Press COLOR to set the degree of browning to LIGHT (light), MEDIUM (medium), DARK (dark). Programs 9–13 do
9.
not allow selection of degree of browning.
10. By pressing the buttons TIMER +/- you can set delayed start. (Not available for program 13).
Note: Do not use this function for recipes with milk products, eggs, etc. If you want the bread maker to start making
bread immediately, you can skip this step.
11. Press START/STOP to start program. The bread maker beeps once and displays „3:00". The colon in the middle
does not flash, but shines. The kneading paddle starts mixing the ingredients. If the delayed start is activated the
kneading paddle starts mixing ingredients only at set time.
12. In time suitable to add other ingredients (fruit, nuts, raisins) the bread maker beeps ten times. Open the lid and pour
in the ingredients (in programs 1–7). This time will vary according to a particular program.
13. After the process is complete the bread maker beeps ten times and the bread maker goes into keep warm mode
for one hour. When you press the button START/STOP for three seconds you can stop the keep warm mode.
Disconnect the power cable and using oven mitts open the lid of the bread maker.
14. Let the loaf cool slightly before removing it. Then with oven mitts turn the baking pan slightly counterclockwise and
remove it by the handle from the bread maker.
Attention: Baking pan and bread can be very hot! Proceed carefully.

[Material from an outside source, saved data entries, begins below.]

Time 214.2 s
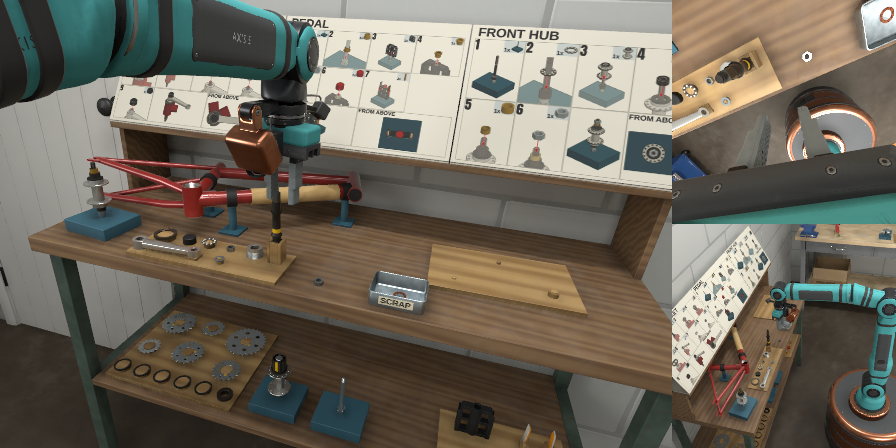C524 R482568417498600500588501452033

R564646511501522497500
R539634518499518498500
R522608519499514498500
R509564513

15. Using oven mitts turn the baking pan upside down over a cooling wire mesh or over clean kitchen counter (with
folded handle of the pan) and shake it gently until the bread falls out. You can gently loosen the loaf from the walls
of the non stick pan using soft spatula. Once you remove the bread remove the kneading paddles from the loaf
using a hook. Clean them and carefully store them for next use. Attention: Proceed carefully, the bread is hot. Never
remove the paddles using hands.
16. Let the bread cool about 20 minutes before slicing it. We recommend that you slice the bread using electric slicer
or serrated knife.
Note: You can store the uneaten bread for up to 3 days in a tight plastic bag at room temperature. You can store the
bread in a refrigerator in a plastic bag for up to 10 days.
Best ambient temperature
The bread maker is able to work in a wide range of temperatures, however the room temperature can affect the size of
the loaf. The recommended room temperature is in the 15°C to 34°C range.
Notes on ingredients
Bread flour
Bread flour is the main ingredient in the baking of bread and is recommended in most recipes for yeast bread. It has high
protein and gluten content (it can also be called high gluten flour) and after rising keeps the volume of the dough and
prevents its fall. The flours differ in different areas. Gluten content is higher than in the medium-ground/fine flour, so that
it can be used to bake larger loaves with richer internal texture.
Medium-ground/fine flour
Flour without baking powder suitable for „quick" bread or bread baked in quick program. Bread flour is more suitable
for yeast bread.
Whole grain flour
Whole grain flour is ground from whole cereal grains. Bread made from this flour will have more fibre and higher
nutritional content. Whole grain flour is heavier and in consequence the loaves can be smaller and have heavier texture.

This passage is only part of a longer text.